Get the date before or after a specified number of quarters: elapse@q("2020-02-27",-3) // Return 2019-05-27
Get the date after N workdays: workday(date("2022-01-01"),25) // Return 2022-02-04
String functions: check if a string consists entirely of numbers: isdigit("12345") // Return true
Get a string before a specified substring: substr@l("abCDcdef","cd") // Return abCD
Split a string into an array of substrings by vertical bar: "aa|bb|cc".split("|") // Return ["aa","bb","cc"]

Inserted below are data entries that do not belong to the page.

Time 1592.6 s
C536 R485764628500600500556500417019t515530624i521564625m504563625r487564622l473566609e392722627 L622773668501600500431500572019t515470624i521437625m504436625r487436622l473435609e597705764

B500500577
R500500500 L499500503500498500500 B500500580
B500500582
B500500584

SPL also offers many other functions, for example, get a date before or after specified number of years, get which quarter the date belongs to, split a string according to a regular expression, get words from a string, split HTML by the specific marker, etc.

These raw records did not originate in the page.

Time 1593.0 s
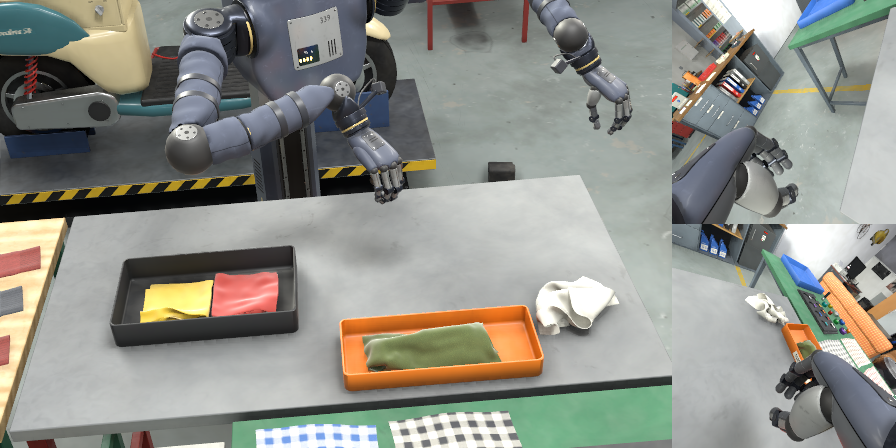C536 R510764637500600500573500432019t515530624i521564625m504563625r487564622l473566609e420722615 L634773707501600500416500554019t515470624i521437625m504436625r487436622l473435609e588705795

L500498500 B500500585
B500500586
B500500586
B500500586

It is worth mentioning that in order to further improve development efficiency, SPL invents unique function syntax. For example, we can use option to distinguish similar functions. If we only want to filter out the first record that meets condition, we can use the option @1:
T.select@1(Amount>1000)
If we want to search for the first record from back to front, we can use the option @z:
T.select@z1(Amount>1000)
SPL provides JDBC driver, through which it can be easily integrated into Java code: Simple SPL code can be embedded directly in Java like SQL:
String jsonStr=… //Json string
Class.forName("com.esproc.jdbc.InternalDriver");
Connection connection =DriverManager.getConnection("jdbc:esproc:local://");
Statement statement = connection.createStatement();
String query="=json(json($["+jsonStr+"]).conj(Orders).select((Amount>1000 && Amount<=2000)))";
ResultSet result = statement.executeQuery(query);
For complex SPL code, we can save it as a script file first, and then invoke it by a Java program in the way of invoking a stored procedure, which can effectively reduce the coupling between computing code and front-end application.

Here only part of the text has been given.